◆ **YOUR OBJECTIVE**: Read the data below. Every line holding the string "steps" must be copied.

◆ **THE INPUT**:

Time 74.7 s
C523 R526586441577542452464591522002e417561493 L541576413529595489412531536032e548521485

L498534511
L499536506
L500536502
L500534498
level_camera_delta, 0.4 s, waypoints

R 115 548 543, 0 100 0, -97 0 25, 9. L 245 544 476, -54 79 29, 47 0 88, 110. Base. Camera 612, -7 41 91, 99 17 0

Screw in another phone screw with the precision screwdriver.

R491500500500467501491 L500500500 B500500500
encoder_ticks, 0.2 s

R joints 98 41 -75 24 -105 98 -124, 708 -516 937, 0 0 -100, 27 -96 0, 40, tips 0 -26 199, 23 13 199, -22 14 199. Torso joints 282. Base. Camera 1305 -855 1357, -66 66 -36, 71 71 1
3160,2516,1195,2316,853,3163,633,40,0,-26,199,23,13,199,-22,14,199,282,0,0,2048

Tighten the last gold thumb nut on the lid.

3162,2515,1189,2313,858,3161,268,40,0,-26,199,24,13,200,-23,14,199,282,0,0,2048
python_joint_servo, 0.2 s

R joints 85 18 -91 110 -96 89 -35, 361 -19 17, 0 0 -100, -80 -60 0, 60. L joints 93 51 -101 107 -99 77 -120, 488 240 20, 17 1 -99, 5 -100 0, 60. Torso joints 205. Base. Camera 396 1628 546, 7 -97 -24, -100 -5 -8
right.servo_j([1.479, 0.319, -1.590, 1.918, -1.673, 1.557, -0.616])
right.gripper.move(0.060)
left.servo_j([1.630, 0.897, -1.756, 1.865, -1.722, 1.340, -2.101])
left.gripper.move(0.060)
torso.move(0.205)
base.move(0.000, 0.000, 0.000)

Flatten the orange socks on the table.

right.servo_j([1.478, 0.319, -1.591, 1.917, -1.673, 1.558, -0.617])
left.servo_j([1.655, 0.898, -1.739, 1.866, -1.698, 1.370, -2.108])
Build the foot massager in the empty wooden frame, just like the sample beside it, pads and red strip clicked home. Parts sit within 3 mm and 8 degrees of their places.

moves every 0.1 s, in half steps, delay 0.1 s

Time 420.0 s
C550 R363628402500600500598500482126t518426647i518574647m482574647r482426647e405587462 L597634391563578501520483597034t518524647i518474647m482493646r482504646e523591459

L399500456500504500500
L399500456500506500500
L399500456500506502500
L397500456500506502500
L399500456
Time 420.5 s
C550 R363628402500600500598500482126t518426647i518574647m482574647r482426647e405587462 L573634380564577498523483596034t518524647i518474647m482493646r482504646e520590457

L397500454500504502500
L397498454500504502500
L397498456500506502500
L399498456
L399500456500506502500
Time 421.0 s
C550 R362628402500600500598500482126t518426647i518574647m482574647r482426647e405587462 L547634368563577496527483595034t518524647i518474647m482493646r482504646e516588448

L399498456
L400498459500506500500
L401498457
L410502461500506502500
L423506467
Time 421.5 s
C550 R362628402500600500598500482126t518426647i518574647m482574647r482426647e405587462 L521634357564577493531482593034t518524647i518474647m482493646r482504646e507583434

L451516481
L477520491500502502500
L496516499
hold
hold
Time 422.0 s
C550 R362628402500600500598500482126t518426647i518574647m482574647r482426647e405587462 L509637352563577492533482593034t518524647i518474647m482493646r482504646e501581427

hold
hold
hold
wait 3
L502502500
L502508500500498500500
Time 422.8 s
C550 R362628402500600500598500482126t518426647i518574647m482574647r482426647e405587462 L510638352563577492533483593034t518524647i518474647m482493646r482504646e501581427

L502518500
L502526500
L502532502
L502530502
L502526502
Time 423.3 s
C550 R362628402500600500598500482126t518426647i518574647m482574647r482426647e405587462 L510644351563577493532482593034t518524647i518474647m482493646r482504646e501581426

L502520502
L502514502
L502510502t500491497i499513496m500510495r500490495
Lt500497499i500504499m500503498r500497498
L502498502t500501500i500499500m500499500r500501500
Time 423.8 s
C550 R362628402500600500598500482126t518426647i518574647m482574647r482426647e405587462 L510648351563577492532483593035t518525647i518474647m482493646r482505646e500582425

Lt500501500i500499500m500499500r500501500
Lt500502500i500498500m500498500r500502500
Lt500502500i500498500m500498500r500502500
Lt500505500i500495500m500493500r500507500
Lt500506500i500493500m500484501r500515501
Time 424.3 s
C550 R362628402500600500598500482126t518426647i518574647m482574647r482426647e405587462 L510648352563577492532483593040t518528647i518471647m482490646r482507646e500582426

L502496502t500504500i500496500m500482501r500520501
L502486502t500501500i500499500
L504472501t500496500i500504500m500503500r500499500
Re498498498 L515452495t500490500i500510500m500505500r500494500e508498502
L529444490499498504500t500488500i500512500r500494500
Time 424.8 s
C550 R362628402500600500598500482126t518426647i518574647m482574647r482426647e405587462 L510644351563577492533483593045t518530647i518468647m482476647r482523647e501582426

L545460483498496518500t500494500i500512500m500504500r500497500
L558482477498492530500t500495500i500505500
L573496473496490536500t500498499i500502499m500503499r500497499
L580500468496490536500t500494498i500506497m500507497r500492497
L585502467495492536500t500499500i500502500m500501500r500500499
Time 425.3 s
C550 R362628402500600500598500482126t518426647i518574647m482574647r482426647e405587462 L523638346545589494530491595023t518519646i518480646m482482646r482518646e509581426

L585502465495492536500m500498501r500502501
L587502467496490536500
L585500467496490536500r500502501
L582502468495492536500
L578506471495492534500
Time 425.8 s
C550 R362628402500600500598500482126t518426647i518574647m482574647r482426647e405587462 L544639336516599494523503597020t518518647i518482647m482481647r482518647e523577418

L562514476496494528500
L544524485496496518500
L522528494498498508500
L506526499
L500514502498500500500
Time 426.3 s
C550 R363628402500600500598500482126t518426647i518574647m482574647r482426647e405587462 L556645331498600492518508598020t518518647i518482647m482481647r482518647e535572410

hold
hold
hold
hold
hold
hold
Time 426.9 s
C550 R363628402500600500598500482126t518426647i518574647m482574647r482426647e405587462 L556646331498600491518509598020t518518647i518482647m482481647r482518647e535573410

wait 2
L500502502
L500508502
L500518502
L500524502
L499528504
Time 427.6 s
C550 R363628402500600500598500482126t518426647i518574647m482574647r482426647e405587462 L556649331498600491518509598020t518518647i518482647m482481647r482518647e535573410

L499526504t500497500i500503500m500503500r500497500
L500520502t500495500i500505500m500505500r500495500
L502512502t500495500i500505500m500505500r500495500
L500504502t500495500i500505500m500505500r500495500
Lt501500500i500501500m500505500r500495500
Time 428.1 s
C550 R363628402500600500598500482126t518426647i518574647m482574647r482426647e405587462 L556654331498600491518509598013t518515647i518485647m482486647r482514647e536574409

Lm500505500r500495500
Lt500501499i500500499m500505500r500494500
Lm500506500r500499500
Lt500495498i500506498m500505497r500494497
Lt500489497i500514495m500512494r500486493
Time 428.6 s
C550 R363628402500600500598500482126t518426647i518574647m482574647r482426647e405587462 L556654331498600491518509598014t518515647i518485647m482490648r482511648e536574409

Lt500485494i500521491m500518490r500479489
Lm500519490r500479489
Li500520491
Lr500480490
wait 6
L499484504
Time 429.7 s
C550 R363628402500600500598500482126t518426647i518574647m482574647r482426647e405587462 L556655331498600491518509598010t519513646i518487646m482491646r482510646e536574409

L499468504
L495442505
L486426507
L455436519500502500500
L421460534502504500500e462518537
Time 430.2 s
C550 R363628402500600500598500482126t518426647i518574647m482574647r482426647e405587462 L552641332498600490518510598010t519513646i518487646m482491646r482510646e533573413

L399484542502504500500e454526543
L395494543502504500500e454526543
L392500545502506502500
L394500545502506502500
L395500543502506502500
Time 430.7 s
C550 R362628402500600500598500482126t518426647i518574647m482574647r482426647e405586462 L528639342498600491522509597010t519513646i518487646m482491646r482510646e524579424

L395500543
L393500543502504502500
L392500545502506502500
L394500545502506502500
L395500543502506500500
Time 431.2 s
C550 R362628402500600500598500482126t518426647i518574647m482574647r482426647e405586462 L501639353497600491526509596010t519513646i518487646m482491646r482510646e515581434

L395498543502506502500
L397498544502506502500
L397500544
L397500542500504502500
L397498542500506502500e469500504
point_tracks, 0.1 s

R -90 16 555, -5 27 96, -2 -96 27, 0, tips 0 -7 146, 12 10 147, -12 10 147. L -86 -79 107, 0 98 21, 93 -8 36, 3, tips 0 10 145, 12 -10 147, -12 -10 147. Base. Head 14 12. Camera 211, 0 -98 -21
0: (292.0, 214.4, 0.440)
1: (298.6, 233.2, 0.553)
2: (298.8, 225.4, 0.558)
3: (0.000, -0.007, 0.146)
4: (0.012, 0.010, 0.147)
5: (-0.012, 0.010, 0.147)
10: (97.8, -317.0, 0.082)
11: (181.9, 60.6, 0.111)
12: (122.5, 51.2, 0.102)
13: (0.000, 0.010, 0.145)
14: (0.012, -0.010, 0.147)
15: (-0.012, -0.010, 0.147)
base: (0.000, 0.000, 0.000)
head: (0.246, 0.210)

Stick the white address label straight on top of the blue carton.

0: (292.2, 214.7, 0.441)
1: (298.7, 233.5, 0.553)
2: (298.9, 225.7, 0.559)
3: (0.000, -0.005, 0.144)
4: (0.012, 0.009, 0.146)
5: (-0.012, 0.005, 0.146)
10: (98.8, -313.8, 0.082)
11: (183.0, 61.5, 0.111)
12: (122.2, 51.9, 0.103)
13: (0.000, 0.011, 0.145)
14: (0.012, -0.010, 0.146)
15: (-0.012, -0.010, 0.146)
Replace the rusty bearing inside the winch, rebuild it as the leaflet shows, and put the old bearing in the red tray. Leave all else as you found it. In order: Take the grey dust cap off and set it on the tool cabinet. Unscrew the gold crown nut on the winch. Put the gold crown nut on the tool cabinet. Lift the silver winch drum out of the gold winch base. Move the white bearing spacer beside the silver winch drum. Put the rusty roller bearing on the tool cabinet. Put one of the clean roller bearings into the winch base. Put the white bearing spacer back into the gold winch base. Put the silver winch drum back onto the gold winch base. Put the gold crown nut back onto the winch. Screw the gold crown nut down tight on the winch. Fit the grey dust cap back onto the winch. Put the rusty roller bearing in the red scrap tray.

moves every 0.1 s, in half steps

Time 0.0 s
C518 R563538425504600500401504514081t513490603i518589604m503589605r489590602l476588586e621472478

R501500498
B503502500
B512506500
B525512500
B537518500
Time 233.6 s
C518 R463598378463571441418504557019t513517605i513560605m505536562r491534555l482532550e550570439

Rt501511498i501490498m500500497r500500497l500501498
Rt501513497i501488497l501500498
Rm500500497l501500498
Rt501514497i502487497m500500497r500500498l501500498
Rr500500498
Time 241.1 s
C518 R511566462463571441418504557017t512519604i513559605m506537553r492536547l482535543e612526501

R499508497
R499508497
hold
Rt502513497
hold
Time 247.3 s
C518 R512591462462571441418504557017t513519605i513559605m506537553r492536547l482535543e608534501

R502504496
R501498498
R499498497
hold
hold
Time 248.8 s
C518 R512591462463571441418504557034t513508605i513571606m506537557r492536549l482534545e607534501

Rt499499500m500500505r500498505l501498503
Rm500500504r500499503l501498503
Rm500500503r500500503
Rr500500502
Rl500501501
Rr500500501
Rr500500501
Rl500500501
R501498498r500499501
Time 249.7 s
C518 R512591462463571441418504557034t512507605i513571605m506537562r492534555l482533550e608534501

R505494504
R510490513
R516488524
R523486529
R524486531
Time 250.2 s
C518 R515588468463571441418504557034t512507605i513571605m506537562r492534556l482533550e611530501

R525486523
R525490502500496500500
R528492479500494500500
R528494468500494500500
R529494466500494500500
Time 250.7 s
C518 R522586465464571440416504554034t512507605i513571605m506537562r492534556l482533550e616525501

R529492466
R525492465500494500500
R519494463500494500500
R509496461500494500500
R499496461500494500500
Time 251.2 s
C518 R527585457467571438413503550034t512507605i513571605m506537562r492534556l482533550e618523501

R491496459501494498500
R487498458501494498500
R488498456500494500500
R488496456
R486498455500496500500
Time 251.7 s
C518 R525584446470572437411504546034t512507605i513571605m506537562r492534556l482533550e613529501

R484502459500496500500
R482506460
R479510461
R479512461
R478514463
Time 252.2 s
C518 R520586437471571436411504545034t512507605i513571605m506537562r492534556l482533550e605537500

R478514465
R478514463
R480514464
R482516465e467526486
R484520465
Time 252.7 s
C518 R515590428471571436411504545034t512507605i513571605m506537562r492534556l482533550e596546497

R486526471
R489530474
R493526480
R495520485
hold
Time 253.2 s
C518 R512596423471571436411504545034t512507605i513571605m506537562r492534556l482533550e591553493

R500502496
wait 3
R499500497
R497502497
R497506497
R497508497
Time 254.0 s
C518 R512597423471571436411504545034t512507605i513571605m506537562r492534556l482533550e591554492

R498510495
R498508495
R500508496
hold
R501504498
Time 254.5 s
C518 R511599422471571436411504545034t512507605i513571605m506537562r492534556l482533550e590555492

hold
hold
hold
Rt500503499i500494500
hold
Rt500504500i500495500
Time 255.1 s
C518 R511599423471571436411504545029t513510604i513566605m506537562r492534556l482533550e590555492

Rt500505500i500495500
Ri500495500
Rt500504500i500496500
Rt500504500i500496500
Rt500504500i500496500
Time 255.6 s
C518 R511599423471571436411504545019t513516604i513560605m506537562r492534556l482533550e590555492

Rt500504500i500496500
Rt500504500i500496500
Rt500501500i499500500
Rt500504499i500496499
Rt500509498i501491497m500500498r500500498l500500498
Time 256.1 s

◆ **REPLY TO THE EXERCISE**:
moves every 0.1 s, in half steps, delay 0.1 s
moves every 0.1 s, in half steps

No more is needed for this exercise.